Will India's tax on the rich hit foreign investment inflows?

Investors are threatening to pull funds from India unless rules are amended so that they won't take a tax hit.

Update: 2019-07-16 03:45 GMT
The department has done a commendable work over the years that is visible by the growth in the direct tax collections, from Rs 13 lakh in 1860-61 to Rs 11.37 lakh crore.

New Delhi: The government’s budget proposal earlier this month to increase taxes on those with annual incomes of more than 20 million rupees has rattled many foreign portfolio investors (FPIs).

The realisation that the new tax likely applies to the trusts through which many foreign investors put money into Indian financial markets sent stocks plunging last week. Now, their advisors say the investors are threatening to pull funds from India unless rules are amended so that they won’t take a tax hit.

Here are some facts about the new tax rules.

What are the new rules?

In her budget, Indian Finance Minister Nirmala Sitharaman proposed a tax increase of 3 per cent for individuals with an annual income of between 20 and 50 million rupees, and 7 per cent for those earning more than 50 million rupees.

The additional taxes apply to individuals, and groups of individuals who are an Association of Persons (AoP) or a body of individuals. It takes the tax rate of someone earning 20 million rupees up to 39 per cent, and for those earning more than 50 million rupees the rate climbs to at least 42.7 per cent.

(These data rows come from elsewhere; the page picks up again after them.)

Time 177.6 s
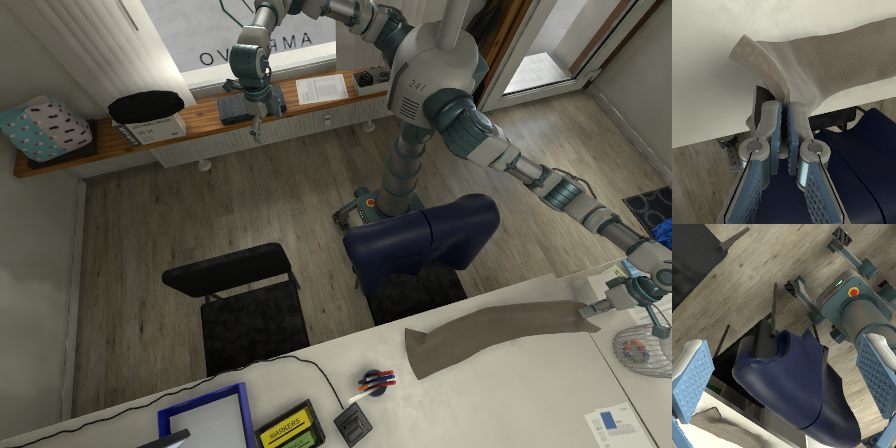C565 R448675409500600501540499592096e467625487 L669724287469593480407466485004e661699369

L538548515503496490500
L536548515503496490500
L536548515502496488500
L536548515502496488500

The surcharge increases the effective tax rate for most FPIs, set up as Trusts or AOPs, by almost 7 per cent, said Rajesh Gandhi, partner, Deloitte India. “This is a steep increase in the tax rate and is perceived negatively by FPIs.”

Finance ministry officials said the government was unlikely to withdraw the new rules for foreign investors as it would send the wrong signal to domestic investors, who would still be paying the higher rates.

There is still a possibility of some relief to the FPIs, when the parliament gives final approval to the tax proposals later this month.

Who will be affected?

There are about 9,400 foreign portfolio investors registered in India, largely from tax domiciles in the United States, Mauritius, Ireland, Luxembourg, Singapore and the United Kingdom, who have invested nearly USD 50 billion in Indian equity, debt and hybrid instrument markets.

Tax experts say 30-40 per cent of them, registered as trusts, could be affected by the new rules.

Why FPIs register as trusts?

FPIs register as private trusts mainly to navigate cumbersome disclosure rules and other compliance questions. If structured as a corporate fund, they may have to pay a minimum alternate tax of 18.5 per cent. In a trust structure, it is easy for investors to move capital in and out of trusts without paying high taxes, said an auditor at an international tax consultancy.

What is the likely increase in tax burden?

The FPIs registered as trusts will be taxed as AoPs at the new rates. Though they will continue to be charged at the basic tax rate of 15 per cent and 10 per cent on short term and long term capital gains in financial markets, the increase in the overall income tax rates mean their tax bills will go up substantially.

For corporate funds, there is no change in the tax burden on long term or short term capital gains.

Amit Maheshwari, partner at Ashok Maheshwari & Associates, said many countries don’t tax foreign investors on capital gains from listed securities and there is no discrimination against trusts.

“From an investment perspective India could become uncompetitive and expensive,” he said.

Will FPIs withdraw funds or change structure?

Tax consultants with overseas investors said the majority of investors are unlikely to withdraw their current investments particularly in the debt market though they would continue to lobby for withdrawal of tax rules.

Future investments in India could depend not only on tax rates but on corporate earnings and the fundamentals of the Indian economy compared with other countries.

Large number of FPIs may continue to use trusts and pay higher tax, tax experts said, as their promoters find the structure convenient and always have the option to shift to other markets.

Could it impact sovereign bonds, foreign investment flows?

The proposed rules could hit India’s plans to raise USD 10-USD 15 billion through overseas sovereign bonds and its attempts to attract more foreign investment in equities and debt, as many investors may feel reluctant to invest due to uncertainty over tax rates in India.

If the government doesn’t announce tax exemptions to proposed overseas sovereign bonds then there will be a negative impact, said Rishabh Shroff, Partner & Co-Head, Private Client Practice, Cyril Amarchand Mangaldas.

Government officials have suggested that they could tax interest payments on sovereign bonds under current rules. However, the details are still not public.